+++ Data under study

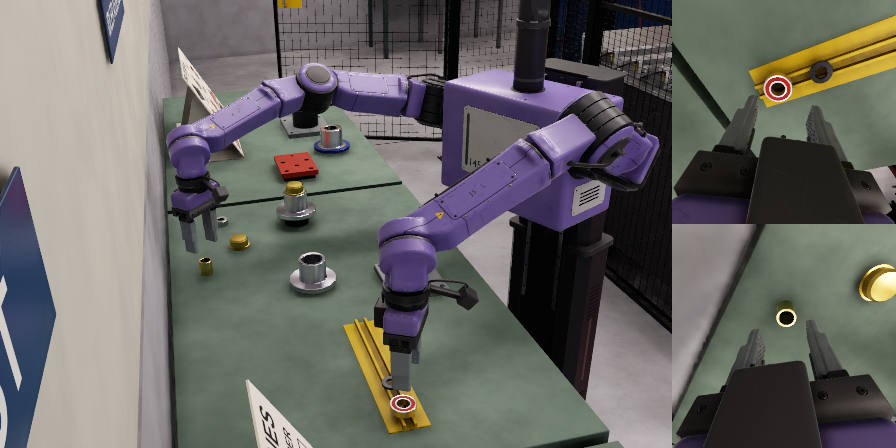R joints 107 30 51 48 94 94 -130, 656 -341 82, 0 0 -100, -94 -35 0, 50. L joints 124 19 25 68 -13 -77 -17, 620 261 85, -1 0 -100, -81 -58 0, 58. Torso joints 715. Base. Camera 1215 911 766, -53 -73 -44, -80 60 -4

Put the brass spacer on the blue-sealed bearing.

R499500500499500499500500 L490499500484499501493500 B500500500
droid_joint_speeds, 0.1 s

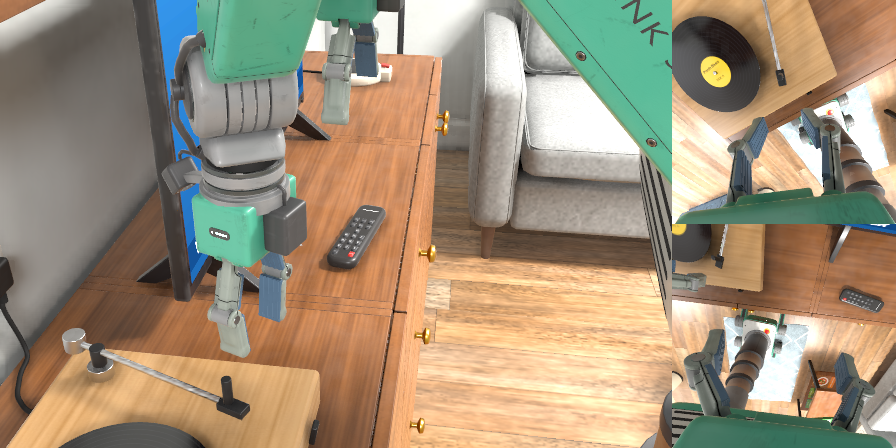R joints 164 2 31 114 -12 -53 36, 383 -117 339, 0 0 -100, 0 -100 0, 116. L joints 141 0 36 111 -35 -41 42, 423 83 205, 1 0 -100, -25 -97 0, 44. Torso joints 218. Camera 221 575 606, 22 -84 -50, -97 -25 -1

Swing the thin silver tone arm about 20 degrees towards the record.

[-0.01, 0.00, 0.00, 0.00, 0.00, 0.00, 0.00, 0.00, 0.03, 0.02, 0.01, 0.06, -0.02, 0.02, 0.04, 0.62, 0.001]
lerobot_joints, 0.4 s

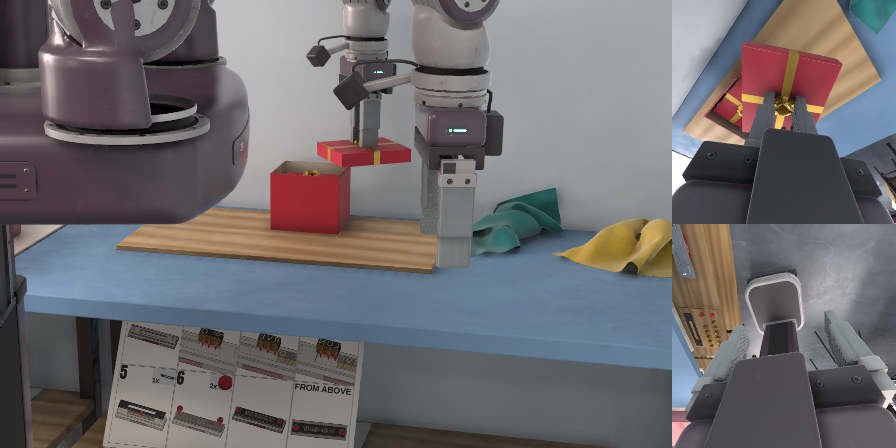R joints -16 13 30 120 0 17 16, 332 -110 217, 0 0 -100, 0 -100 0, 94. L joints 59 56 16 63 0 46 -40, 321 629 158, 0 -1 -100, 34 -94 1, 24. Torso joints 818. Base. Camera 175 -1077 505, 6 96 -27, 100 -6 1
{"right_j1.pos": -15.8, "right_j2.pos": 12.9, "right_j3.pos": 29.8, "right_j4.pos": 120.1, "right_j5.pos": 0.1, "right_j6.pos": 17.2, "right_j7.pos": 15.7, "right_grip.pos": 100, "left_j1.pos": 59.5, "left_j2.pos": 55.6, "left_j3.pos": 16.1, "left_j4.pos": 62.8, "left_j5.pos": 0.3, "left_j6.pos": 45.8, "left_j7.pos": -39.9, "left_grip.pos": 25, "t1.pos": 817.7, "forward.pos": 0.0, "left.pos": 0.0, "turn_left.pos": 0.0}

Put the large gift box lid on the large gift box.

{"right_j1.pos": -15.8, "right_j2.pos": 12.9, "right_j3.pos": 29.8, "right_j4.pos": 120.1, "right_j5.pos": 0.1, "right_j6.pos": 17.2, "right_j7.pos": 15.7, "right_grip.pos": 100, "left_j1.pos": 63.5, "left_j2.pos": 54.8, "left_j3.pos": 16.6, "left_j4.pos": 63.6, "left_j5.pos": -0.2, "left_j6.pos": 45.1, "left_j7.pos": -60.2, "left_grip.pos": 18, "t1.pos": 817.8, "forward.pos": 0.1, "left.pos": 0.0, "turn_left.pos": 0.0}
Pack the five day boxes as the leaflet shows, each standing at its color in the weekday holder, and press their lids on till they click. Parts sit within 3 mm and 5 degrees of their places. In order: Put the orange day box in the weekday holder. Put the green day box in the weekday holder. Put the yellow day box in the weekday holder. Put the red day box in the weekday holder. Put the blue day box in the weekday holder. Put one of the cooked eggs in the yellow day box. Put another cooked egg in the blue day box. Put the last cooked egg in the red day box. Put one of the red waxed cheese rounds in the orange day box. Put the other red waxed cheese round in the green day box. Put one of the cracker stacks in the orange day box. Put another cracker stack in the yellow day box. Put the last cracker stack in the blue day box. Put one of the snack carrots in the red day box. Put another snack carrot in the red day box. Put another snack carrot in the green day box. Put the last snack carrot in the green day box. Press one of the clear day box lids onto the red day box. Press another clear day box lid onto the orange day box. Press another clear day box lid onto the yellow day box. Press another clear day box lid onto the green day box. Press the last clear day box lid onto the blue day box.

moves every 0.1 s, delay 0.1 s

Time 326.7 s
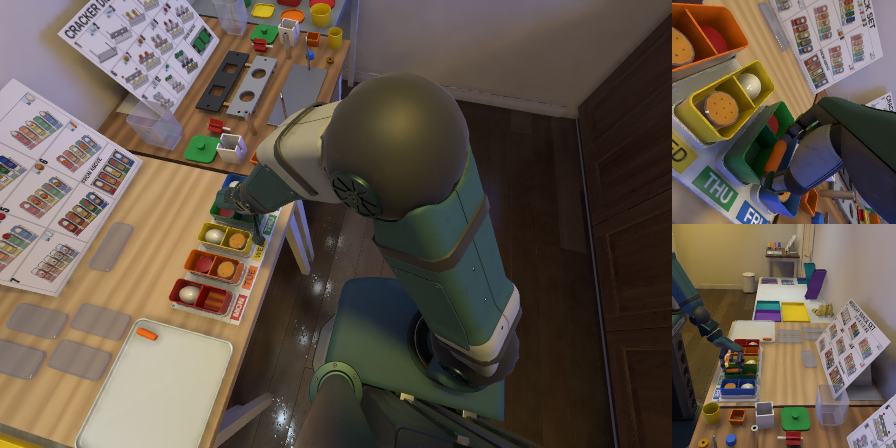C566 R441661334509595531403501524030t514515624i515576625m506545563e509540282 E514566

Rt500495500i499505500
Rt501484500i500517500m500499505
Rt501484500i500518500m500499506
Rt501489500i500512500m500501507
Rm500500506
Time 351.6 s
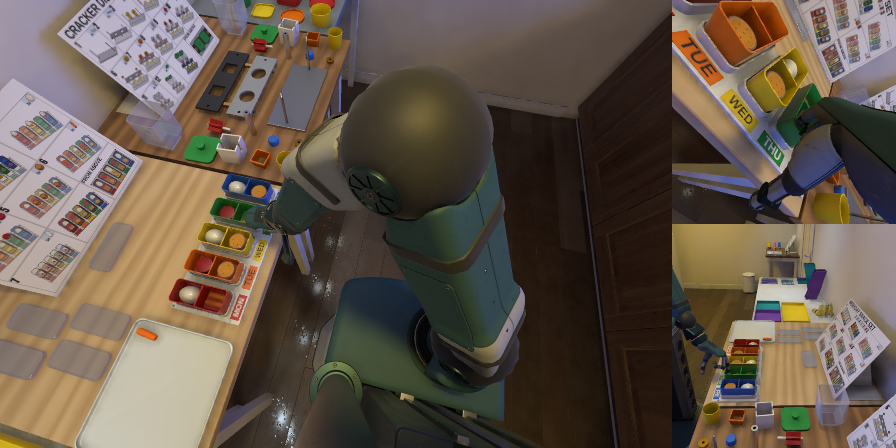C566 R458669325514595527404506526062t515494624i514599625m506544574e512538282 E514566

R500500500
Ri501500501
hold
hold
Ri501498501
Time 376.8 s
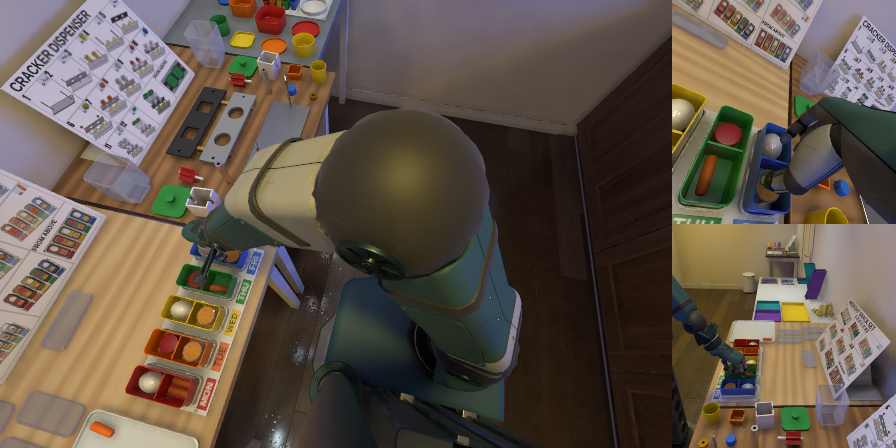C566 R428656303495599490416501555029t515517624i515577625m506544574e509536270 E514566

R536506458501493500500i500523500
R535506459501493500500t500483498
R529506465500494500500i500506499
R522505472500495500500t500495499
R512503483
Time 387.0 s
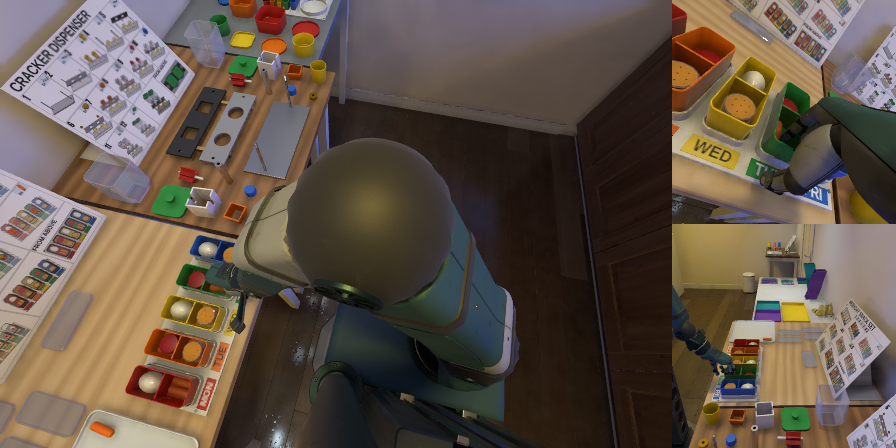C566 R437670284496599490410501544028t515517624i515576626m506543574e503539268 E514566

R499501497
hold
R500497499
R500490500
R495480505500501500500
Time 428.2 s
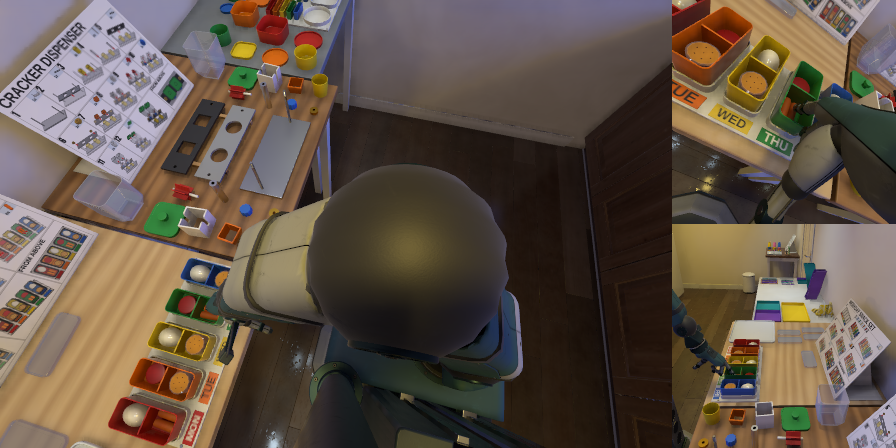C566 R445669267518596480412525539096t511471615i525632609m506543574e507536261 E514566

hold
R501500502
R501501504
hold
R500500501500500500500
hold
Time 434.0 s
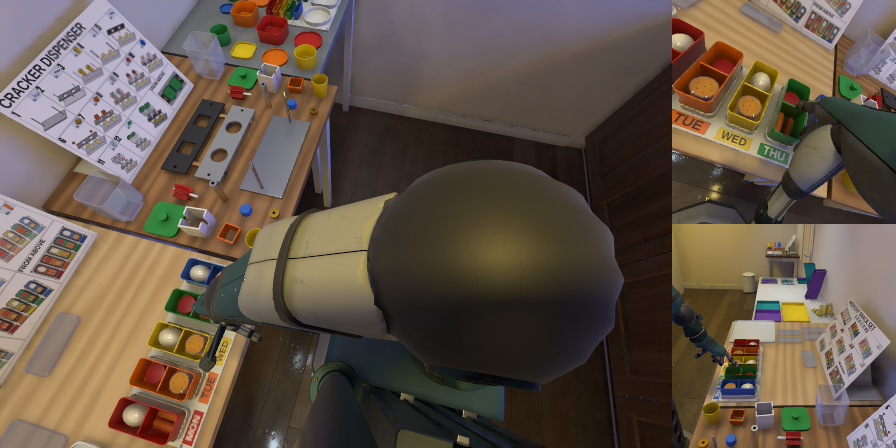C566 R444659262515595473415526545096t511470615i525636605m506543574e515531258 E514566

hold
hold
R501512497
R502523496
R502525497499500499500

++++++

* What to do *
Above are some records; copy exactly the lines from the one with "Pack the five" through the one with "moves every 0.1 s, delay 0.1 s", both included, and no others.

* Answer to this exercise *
Pack the five day boxes as the leaflet shows, each standing at its color in the weekday holder, and press their lids on till they click. Parts sit within 3 mm and 5 degrees of their places. In order: Put the orange day box in the weekday holder. Put the green day box in the weekday holder. Put the yellow day box in the weekday holder. Put the red day box in the weekday holder. Put the blue day box in the weekday holder. Put one of the cooked eggs in the yellow day box. Put another cooked egg in the blue day box. Put the last cooked egg in the red day box. Put one of the red waxed cheese rounds in the orange day box. Put the other red waxed cheese round in the green day box. Put one of the cracker stacks in the orange day box. Put another cracker stack in the yellow day box. Put the last cracker stack in the blue day box. Put one of the snack carrots in the red day box. Put another snack carrot in the red day box. Put another snack carrot in the green day box. Put the last snack carrot in the green day box. Press one of the clear day box lids onto the red day box. Press another clear day box lid onto the orange day box. Press another clear day box lid onto the yellow day box. Press another clear day box lid onto the green day box. Press the last clear day box lid onto the blue day box.

moves every 0.1 s, delay 0.1 s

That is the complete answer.